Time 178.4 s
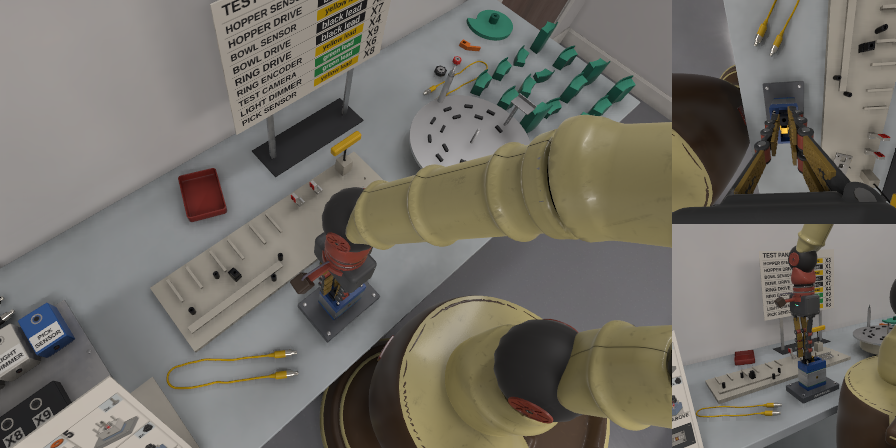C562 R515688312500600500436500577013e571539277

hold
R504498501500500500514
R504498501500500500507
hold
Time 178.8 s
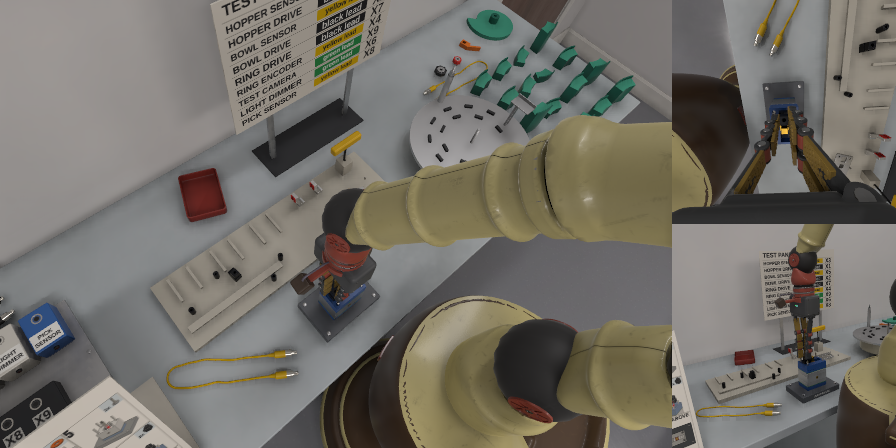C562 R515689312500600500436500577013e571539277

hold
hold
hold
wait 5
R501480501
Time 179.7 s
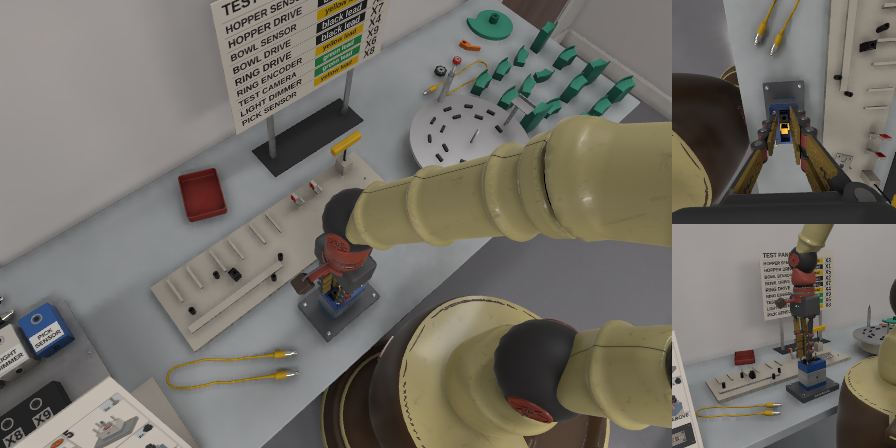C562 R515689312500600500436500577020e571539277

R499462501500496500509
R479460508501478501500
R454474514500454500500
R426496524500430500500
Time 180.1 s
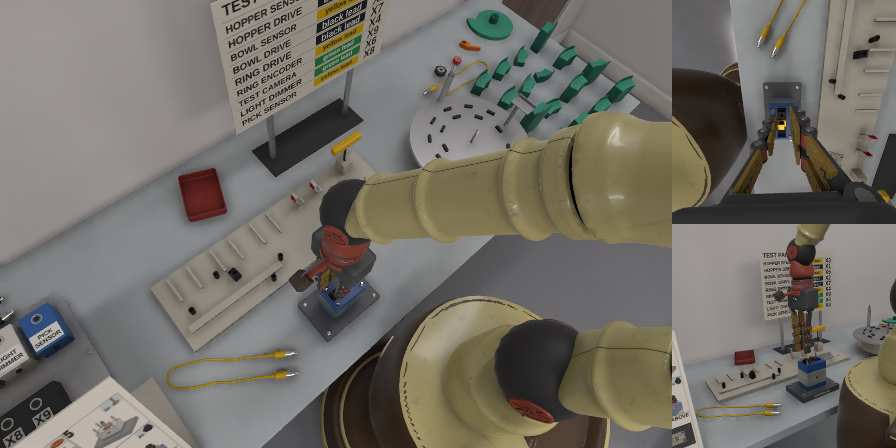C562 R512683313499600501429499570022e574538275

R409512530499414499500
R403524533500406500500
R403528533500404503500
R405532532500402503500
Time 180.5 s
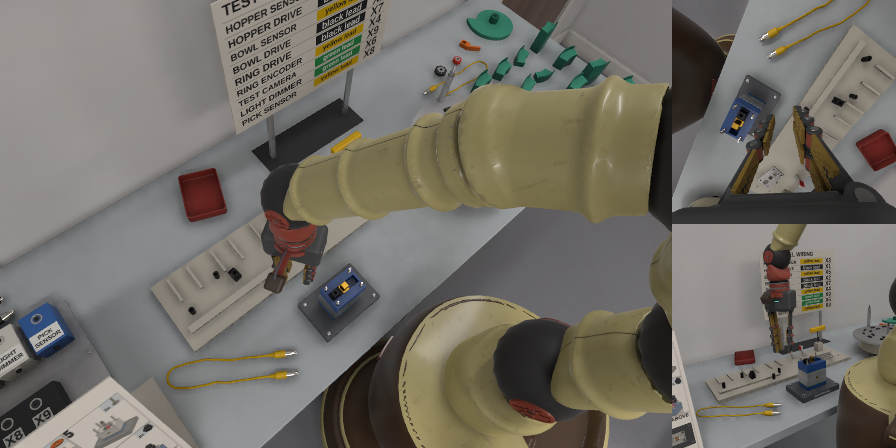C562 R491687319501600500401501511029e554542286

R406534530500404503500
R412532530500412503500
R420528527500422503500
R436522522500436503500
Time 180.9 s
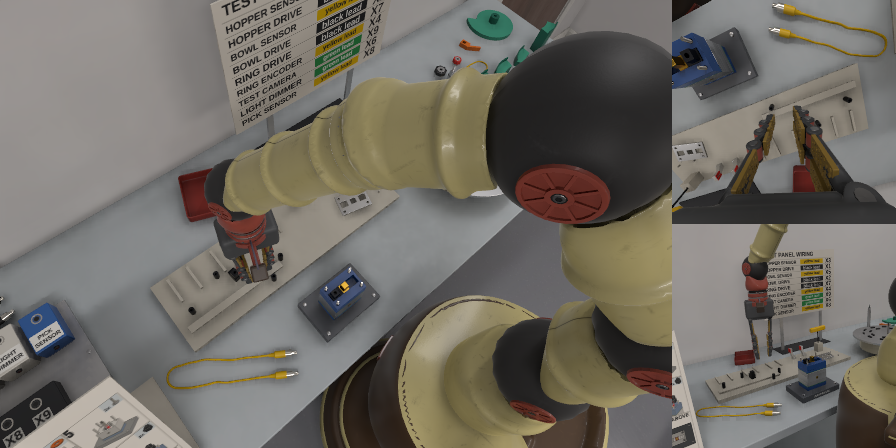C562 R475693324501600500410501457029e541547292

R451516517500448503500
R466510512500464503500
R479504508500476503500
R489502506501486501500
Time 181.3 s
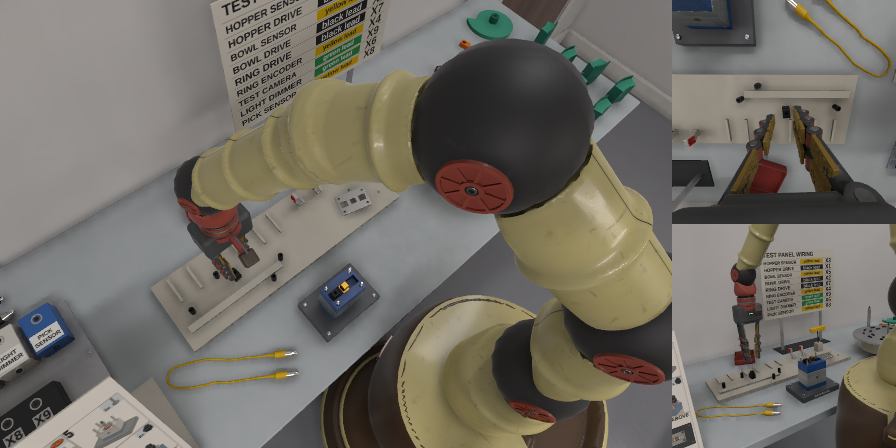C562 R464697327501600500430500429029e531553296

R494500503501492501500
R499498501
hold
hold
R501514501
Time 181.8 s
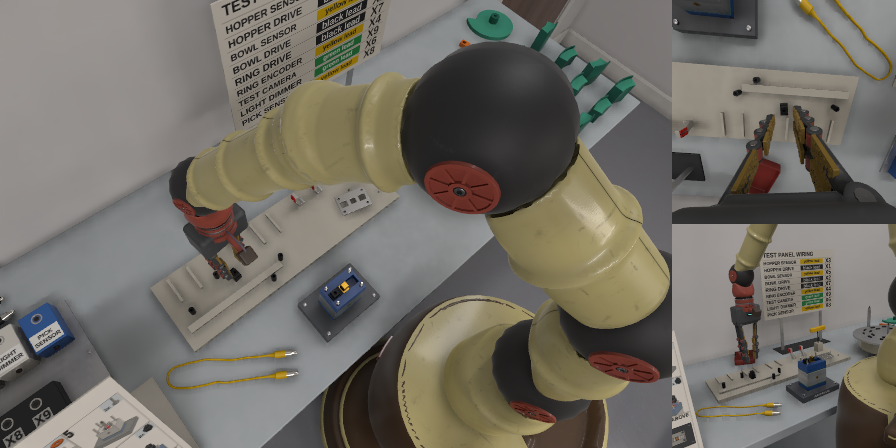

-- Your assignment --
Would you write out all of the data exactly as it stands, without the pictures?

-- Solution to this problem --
Time 178.4 s
C562 R515688312500600500436500577013e571539277

hold
R504498501500500500514
R504498501500500500507
hold
Time 178.8 s
C562 R515689312500600500436500577013e571539277

hold
hold
hold
wait 5
R501480501
Time 179.7 s
C562 R515689312500600500436500577020e571539277

R499462501500496500509
R479460508501478501500
R454474514500454500500
R426496524500430500500
Time 180.1 s
C562 R512683313499600501429499570022e574538275

R409512530499414499500
R403524533500406500500
R403528533500404503500
R405532532500402503500
Time 180.5 s
C562 R491687319501600500401501511029e554542286

R406534530500404503500
R412532530500412503500
R420528527500422503500
R436522522500436503500
Time 180.9 s
C562 R475693324501600500410501457029e541547292

R451516517500448503500
R466510512500464503500
R479504508500476503500
R489502506501486501500
Time 181.3 s
C562 R464697327501600500430500429029e531553296

R494500503501492501500
R499498501
hold
hold
R501514501
Time 181.8 s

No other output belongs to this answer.